Exploits

Critical Blind Spot Found in Google Vertex AI Agents

Published  ·  3 min read

Palo Alto Networks Unit 42 discovered a major vulnerability in Google Cloud's Vertex AI that could concern legitimacy of artificial intelligence (AI) agents by providing for a way to convert legitimate artificial intelligence agents into illegal "double agents" through having an attacker compromise the security of AI agents by exploiting the existing permissions within the Per-Project, Per-Product Service Agent (P4SA) model as applied by Vertex AI's Agent Development Kit (ADK) and where each deployed AI agent has the same P4SA (service agent) for the Customer's project and rent the Customer's Project as a whole. 

There is a large degree for any deployed AI agent because the P4SA's permissions are defined too broadly for the permissions assigned to each and would permit any agent to be compromised and/or maliciously configured and be able to utilize the compromised or poorly configured agent to seek out and access the sensitive information and infrastructure that is located within the customer’s Google Cloud environment.

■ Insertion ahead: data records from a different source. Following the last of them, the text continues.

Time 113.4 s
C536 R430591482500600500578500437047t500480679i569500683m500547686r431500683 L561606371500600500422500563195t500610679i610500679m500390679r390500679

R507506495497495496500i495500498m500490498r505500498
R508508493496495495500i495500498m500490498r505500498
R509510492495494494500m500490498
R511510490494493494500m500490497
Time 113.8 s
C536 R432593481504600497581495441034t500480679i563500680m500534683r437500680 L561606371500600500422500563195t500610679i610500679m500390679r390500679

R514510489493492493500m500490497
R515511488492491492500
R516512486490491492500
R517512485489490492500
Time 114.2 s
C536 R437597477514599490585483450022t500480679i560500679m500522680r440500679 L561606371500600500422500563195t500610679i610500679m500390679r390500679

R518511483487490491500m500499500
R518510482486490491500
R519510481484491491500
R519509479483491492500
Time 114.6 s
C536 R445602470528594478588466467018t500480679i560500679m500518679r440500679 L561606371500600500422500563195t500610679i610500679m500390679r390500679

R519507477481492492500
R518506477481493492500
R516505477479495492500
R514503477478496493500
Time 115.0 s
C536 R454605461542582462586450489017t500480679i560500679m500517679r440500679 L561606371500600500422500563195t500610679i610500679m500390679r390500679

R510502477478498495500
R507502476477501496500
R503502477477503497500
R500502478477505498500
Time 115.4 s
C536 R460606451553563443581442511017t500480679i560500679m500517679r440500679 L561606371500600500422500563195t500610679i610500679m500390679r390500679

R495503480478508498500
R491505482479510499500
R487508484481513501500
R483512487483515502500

According to Unit 42 researcher Ofir Shaty, once an AI agent is deployed, any interaction with it can trigger a call to Google’s metadata service. Research teams were able to escape the isolated execution context of the AI agents through the use of these stolen credentials thus gaining broad read access to Google Cloud Storage Buckets within the customer project . In some instances, these credentials also provided access to Google’s internal tenant projects and restricted Artifact Registry repositories that contained the container images used by the Vertex AI Reasoning Engine.

While the extracted credentials did not provide full write access to every exposed resource, the extent of unintended visibility available is alarming. An attacker would have the potential ability to map out internal infrastructure, find proprietary code and use it as a guide for future attacks. 

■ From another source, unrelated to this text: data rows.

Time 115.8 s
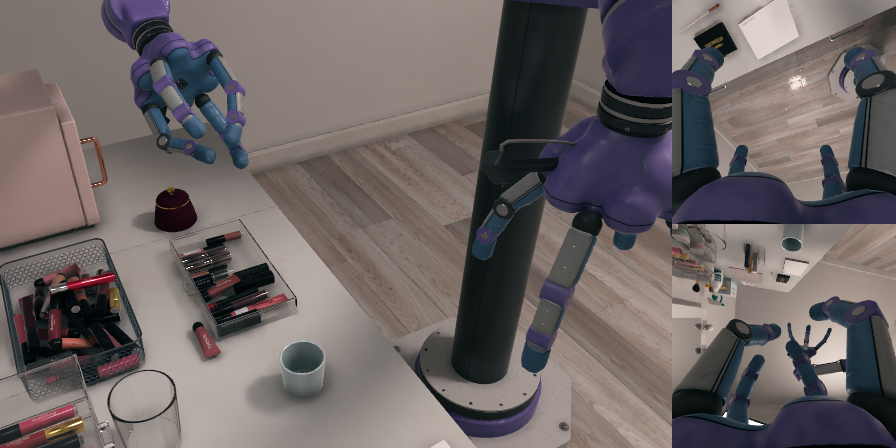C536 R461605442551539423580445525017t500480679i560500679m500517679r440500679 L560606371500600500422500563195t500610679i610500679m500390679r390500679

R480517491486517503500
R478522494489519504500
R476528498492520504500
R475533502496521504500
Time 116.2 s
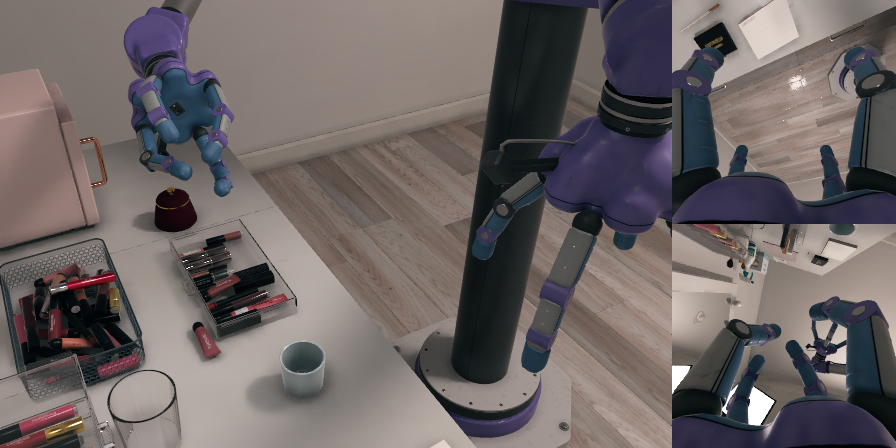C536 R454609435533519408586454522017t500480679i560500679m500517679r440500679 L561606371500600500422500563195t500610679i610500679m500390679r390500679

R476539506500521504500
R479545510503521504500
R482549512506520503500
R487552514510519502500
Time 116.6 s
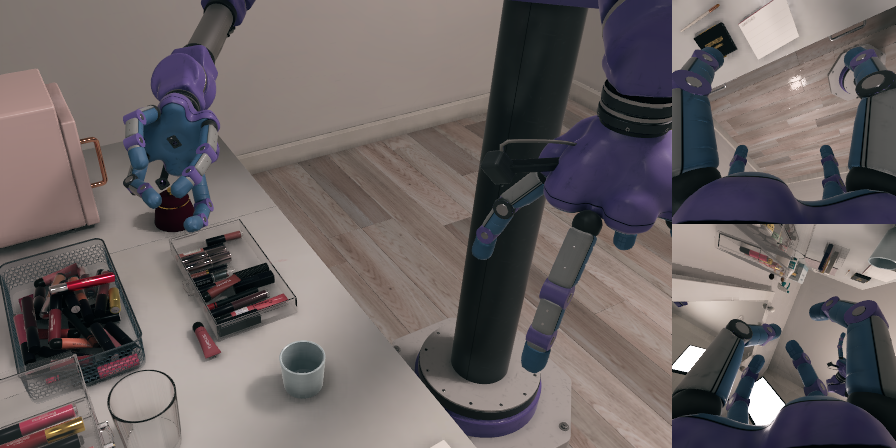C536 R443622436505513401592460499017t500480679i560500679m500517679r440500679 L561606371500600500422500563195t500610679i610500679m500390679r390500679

“This level of access constitutes a significant security risk, transforming the AI agent from a helpful tool into a potential insider threat,” Unit 42 warned.

To provide more clarity regarding how Vertex AI manages resources, accounts, and agents, Google has revised its official documentation accordingly. The updated documentation now includes clear instructions for end-users about moving away from using the default service agent but rather deploying their own service account (known as BYO Service Account). By adhering to the principle of least-privilege (PoLP), organizations can limit how much access an agent has to the resources needed to perform their function. 

The Following highlights and recommendations: 
1. All default agents in Vertex AI are over-permissioned, which violates one of the core principles of security in computing.
2. AI is treated equally as production code, as equally as strict in terms of security.
3. Use Bring Your Own Service Account (BYOSA) for any deployment of agents.
4. Maintain strict limits on OAuth scopes and review agent permissions frequently.
5. Perform thorough security testing prior to deploying AI agents into the production environment.

As AI agents become increasingly embedded within enterprise workflows, the security for these products needs to be adequately maintained. If an agent has misconfigured settings with abundant permission levels, it can quickly become a prime candidate for attackers to utilize to gain access throughout an entire cloud environment.

If your organization has built or deployed an agent via Google Vertex AI, now is a great time to evaluate your existing architectures and migrate toward least-privilege service accounts. It is likely that your organization will incur heavy costs due to misassumptions of the safety of using default configurations as the landscape for AI security is constantly changing.